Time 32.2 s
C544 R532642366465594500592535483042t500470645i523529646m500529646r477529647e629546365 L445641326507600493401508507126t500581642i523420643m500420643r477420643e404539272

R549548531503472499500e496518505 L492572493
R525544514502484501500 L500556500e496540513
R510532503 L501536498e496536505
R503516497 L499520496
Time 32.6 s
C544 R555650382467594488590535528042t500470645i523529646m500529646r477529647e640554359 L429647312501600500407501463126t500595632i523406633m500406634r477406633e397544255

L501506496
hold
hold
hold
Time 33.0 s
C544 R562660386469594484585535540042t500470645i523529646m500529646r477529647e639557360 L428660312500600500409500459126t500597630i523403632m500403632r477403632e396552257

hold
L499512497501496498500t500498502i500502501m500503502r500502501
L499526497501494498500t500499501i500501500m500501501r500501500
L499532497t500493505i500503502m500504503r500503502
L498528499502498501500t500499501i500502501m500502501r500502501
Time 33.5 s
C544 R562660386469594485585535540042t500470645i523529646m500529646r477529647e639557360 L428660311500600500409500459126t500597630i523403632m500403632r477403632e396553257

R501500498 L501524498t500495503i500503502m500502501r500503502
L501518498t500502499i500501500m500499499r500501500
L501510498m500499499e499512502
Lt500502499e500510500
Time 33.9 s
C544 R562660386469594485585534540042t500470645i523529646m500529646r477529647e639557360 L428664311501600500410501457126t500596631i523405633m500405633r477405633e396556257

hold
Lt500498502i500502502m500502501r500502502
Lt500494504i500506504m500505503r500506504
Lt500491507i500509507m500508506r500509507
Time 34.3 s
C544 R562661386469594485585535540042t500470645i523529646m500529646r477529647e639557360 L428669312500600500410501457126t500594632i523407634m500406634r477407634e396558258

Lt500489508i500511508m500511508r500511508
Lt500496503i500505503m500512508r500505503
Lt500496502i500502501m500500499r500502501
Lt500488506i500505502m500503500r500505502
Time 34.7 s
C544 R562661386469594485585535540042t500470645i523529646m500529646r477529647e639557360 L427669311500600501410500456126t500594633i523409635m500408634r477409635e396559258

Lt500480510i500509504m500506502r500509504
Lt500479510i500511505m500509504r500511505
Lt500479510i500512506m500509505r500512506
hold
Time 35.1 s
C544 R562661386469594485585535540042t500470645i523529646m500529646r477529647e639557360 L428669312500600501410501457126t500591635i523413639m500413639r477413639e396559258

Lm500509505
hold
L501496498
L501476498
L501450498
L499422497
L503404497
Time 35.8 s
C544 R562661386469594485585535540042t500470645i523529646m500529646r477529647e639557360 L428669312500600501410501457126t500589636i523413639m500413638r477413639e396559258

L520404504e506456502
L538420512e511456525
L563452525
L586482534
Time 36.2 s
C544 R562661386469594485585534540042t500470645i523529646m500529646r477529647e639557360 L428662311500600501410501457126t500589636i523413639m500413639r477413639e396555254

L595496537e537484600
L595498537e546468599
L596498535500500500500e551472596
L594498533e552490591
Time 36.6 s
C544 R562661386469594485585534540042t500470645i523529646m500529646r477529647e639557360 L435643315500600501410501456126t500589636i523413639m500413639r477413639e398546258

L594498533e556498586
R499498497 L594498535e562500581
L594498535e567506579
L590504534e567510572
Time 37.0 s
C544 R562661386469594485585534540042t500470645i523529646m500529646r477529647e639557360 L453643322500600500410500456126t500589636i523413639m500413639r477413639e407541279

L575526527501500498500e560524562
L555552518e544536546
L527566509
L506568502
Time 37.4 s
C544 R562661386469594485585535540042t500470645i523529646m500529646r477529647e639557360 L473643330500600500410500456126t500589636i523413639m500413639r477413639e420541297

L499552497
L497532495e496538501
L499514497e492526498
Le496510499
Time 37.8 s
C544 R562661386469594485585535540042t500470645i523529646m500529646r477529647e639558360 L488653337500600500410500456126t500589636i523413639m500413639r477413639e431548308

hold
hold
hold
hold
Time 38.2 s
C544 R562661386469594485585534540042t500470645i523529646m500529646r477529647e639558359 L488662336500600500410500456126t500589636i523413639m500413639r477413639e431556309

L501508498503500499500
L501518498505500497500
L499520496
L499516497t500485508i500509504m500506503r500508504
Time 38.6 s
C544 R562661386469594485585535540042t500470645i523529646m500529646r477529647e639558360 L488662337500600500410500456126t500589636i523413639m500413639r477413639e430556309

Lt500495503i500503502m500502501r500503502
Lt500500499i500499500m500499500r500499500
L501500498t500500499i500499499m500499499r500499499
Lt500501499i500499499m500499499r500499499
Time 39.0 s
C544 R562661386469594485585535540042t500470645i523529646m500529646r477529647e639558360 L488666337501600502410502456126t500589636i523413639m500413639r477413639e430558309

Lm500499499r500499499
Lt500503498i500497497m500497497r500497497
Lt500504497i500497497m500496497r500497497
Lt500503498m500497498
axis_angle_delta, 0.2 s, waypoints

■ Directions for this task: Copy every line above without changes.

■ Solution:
Time 32.2 s
C544 R532642366465594500592535483042t500470645i523529646m500529646r477529647e629546365 L445641326507600493401508507126t500581642i523420643m500420643r477420643e404539272

R549548531503472499500e496518505 L492572493
R525544514502484501500 L500556500e496540513
R510532503 L501536498e496536505
R503516497 L499520496
Time 32.6 s
C544 R555650382467594488590535528042t500470645i523529646m500529646r477529647e640554359 L429647312501600500407501463126t500595632i523406633m500406634r477406633e397544255

L501506496
hold
hold
hold
Time 33.0 s
C544 R562660386469594484585535540042t500470645i523529646m500529646r477529647e639557360 L428660312500600500409500459126t500597630i523403632m500403632r477403632e396552257

hold
L499512497501496498500t500498502i500502501m500503502r500502501
L499526497501494498500t500499501i500501500m500501501r500501500
L499532497t500493505i500503502m500504503r500503502
L498528499502498501500t500499501i500502501m500502501r500502501
Time 33.5 s
C544 R562660386469594485585535540042t500470645i523529646m500529646r477529647e639557360 L428660311500600500409500459126t500597630i523403632m500403632r477403632e396553257

R501500498 L501524498t500495503i500503502m500502501r500503502
L501518498t500502499i500501500m500499499r500501500
L501510498m500499499e499512502
Lt500502499e500510500
Time 33.9 s
C544 R562660386469594485585534540042t500470645i523529646m500529646r477529647e639557360 L428664311501600500410501457126t500596631i523405633m500405633r477405633e396556257

hold
Lt500498502i500502502m500502501r500502502
Lt500494504i500506504m500505503r500506504
Lt500491507i500509507m500508506r500509507
Time 34.3 s
C544 R562661386469594485585535540042t500470645i523529646m500529646r477529647e639557360 L428669312500600500410501457126t500594632i523407634m500406634r477407634e396558258

Lt500489508i500511508m500511508r500511508
Lt500496503i500505503m500512508r500505503
Lt500496502i500502501m500500499r500502501
Lt500488506i500505502m500503500r500505502
Time 34.7 s
C544 R562661386469594485585535540042t500470645i523529646m500529646r477529647e639557360 L427669311500600501410500456126t500594633i523409635m500408634r477409635e396559258

Lt500480510i500509504m500506502r500509504
Lt500479510i500511505m500509504r500511505
Lt500479510i500512506m500509505r500512506
hold
Time 35.1 s
C544 R562661386469594485585535540042t500470645i523529646m500529646r477529647e639557360 L428669312500600501410501457126t500591635i523413639m500413639r477413639e396559258

Lm500509505
hold
L501496498
L501476498
L501450498
L499422497
L503404497
Time 35.8 s
C544 R562661386469594485585535540042t500470645i523529646m500529646r477529647e639557360 L428669312500600501410501457126t500589636i523413639m500413638r477413639e396559258

L520404504e506456502
L538420512e511456525
L563452525
L586482534
Time 36.2 s
C544 R562661386469594485585534540042t500470645i523529646m500529646r477529647e639557360 L428662311500600501410501457126t500589636i523413639m500413639r477413639e396555254

L595496537e537484600
L595498537e546468599
L596498535500500500500e551472596
L594498533e552490591
Time 36.6 s
C544 R562661386469594485585534540042t500470645i523529646m500529646r477529647e639557360 L435643315500600501410501456126t500589636i523413639m500413639r477413639e398546258

L594498533e556498586
R499498497 L594498535e562500581
L594498535e567506579
L590504534e567510572
Time 37.0 s
C544 R562661386469594485585534540042t500470645i523529646m500529646r477529647e639557360 L453643322500600500410500456126t500589636i523413639m500413639r477413639e407541279

L575526527501500498500e560524562
L555552518e544536546
L527566509
L506568502
Time 37.4 s
C544 R562661386469594485585535540042t500470645i523529646m500529646r477529647e639557360 L473643330500600500410500456126t500589636i523413639m500413639r477413639e420541297

L499552497
L497532495e496538501
L499514497e492526498
Le496510499
Time 37.8 s
C544 R562661386469594485585535540042t500470645i523529646m500529646r477529647e639558360 L488653337500600500410500456126t500589636i523413639m500413639r477413639e431548308

hold
hold
hold
hold
Time 38.2 s
C544 R562661386469594485585534540042t500470645i523529646m500529646r477529647e639558359 L488662336500600500410500456126t500589636i523413639m500413639r477413639e431556309

L501508498503500499500
L501518498505500497500
L499520496
L499516497t500485508i500509504m500506503r500508504
Time 38.6 s
C544 R562661386469594485585535540042t500470645i523529646m500529646r477529647e639558360 L488662337500600500410500456126t500589636i523413639m500413639r477413639e430556309

Lt500495503i500503502m500502501r500503502
Lt500500499i500499500m500499500r500499500
L501500498t500500499i500499499m500499499r500499499
Lt500501499i500499499m500499499r500499499
Time 39.0 s
C544 R562661386469594485585535540042t500470645i523529646m500529646r477529647e639558360 L488666337501600502410502456126t500589636i523413639m500413639r477413639e430558309

Lm500499499r500499499
Lt500503498i500497497m500497497r500497497
Lt500504497i500497497m500496497r500497497
Lt500503498m500497498
axis_angle_delta, 0.2 s, waypoints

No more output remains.